As insurance reimbursements to hospitals increasingly weigh patient outcomes and readmission rates, hospitals have focused on adding primary care and new outpatient services that address illness prevention, the report found.

The Hospital for Special Surgery on the Upper East Side is creating new facilities, the report said, and Park Slope’s Methodist Hospital is in the midst of a big project.

NYC Health + Hospitals, the nation’s largest municipal healthcare system, is also making a system-wide push to expand primary care services, the report also noted.
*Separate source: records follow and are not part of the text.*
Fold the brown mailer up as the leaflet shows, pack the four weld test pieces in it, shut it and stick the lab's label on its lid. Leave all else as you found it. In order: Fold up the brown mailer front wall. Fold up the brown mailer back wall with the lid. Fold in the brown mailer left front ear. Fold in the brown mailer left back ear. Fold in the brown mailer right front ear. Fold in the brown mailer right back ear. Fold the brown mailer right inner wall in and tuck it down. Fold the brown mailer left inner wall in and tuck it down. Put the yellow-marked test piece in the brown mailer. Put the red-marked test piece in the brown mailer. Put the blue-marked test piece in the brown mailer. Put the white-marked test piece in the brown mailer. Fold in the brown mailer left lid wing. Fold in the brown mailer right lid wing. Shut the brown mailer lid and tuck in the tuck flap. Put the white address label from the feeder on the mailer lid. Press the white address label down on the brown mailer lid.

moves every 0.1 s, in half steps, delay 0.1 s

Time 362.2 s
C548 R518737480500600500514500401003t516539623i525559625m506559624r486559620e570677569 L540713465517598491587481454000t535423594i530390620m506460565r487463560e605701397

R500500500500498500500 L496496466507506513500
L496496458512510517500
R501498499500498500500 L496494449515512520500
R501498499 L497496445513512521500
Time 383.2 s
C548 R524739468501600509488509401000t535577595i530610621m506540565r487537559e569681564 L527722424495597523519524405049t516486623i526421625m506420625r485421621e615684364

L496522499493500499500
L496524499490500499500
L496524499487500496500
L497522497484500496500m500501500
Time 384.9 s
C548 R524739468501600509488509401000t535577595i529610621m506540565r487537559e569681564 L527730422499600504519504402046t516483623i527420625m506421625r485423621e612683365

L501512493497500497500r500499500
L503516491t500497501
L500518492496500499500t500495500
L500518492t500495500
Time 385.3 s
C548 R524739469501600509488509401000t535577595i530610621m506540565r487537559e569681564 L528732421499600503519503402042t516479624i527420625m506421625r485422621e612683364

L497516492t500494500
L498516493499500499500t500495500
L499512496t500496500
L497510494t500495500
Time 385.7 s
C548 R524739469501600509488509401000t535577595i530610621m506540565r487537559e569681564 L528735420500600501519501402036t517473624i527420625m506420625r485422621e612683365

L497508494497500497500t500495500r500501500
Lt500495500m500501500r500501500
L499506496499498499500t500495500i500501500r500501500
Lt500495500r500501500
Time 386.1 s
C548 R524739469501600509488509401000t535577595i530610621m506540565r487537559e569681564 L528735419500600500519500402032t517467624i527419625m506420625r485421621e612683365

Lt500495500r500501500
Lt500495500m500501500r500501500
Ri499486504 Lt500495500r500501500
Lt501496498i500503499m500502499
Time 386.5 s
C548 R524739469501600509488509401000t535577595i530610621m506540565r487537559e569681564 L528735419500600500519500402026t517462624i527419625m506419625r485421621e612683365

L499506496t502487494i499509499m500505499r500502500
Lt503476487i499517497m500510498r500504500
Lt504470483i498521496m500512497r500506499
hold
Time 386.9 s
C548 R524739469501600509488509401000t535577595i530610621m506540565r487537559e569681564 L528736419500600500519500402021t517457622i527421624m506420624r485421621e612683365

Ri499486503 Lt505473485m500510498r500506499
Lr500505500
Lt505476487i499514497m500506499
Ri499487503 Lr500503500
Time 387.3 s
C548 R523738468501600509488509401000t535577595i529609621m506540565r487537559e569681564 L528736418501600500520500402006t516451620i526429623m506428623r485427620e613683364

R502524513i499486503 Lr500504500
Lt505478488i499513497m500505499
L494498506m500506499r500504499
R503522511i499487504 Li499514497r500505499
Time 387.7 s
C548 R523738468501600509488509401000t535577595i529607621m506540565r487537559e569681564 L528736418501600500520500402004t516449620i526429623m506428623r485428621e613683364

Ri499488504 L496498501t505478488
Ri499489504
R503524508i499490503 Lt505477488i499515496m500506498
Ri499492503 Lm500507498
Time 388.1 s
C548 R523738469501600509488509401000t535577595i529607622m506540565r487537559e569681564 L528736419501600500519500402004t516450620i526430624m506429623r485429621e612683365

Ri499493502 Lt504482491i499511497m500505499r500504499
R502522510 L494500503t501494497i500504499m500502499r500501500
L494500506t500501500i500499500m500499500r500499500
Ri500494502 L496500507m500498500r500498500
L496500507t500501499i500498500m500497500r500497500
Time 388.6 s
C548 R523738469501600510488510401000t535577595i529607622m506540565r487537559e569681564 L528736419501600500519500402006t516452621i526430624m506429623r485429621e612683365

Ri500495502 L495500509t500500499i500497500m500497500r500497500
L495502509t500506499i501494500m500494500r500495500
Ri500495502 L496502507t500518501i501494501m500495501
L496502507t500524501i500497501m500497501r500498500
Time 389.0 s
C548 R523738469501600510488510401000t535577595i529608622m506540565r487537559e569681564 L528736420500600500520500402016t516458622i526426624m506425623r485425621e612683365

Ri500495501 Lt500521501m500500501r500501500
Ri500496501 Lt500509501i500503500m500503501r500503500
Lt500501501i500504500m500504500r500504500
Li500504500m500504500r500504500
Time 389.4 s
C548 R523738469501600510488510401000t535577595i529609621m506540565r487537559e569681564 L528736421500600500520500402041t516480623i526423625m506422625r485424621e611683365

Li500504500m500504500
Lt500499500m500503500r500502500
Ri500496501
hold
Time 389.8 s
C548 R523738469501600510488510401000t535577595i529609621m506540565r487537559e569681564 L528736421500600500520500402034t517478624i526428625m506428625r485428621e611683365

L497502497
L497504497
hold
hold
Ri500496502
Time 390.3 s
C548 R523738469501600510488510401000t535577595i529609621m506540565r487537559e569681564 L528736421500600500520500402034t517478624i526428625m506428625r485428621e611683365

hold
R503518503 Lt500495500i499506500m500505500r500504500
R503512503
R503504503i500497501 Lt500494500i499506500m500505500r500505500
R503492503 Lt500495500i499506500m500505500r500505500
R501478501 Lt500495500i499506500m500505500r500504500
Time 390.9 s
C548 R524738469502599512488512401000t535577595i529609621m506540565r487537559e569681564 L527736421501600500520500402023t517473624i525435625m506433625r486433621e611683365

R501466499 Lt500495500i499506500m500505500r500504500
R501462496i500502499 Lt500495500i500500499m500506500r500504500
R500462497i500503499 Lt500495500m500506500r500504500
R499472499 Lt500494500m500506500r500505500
The public hospital system is seeking to invest $200 million to $300 million annually from fiscal years 2016 through 2019 at 10 of its facilities throughout the city, according to the report. Yet, its chief executive, Ramanathan Raju, announced his resignation in November, months after the de Blasio administration announced overhauling the system, which faces a major shortfall in cash.

Hospitals are a big business in the city, accounting for roughly 160,000 jobs and more than $13 billion in earnings in 2015, the report found, noting the market value of all hospital property currently exceeds $14.4 billion.

There are more than 40 general medical hospitals, 11 of which are owned and operated by NYC Health + Hospitals.

Hospital facilities are also among the most expensive to construct, the report added.

“As a consequence, the ripple effect of these capital expenditures on New York City’s economy is exceptionally large, generating increases in employment, output, and earnings across a wide array of industries,” Anderson said.

The Building Congress recommended the city help hospitals remain competitive by supporting the new construction through, for instance, special zoning for Manhattan’s East Side healthcare corridor allowing some flexibility for design and construction of hospitals building on constrained footprints.

It also called for outer borough zoning to encourage investment in community-based primary healthcare services and smaller, aging hospitals, as well as increasing capital support for public hospitals.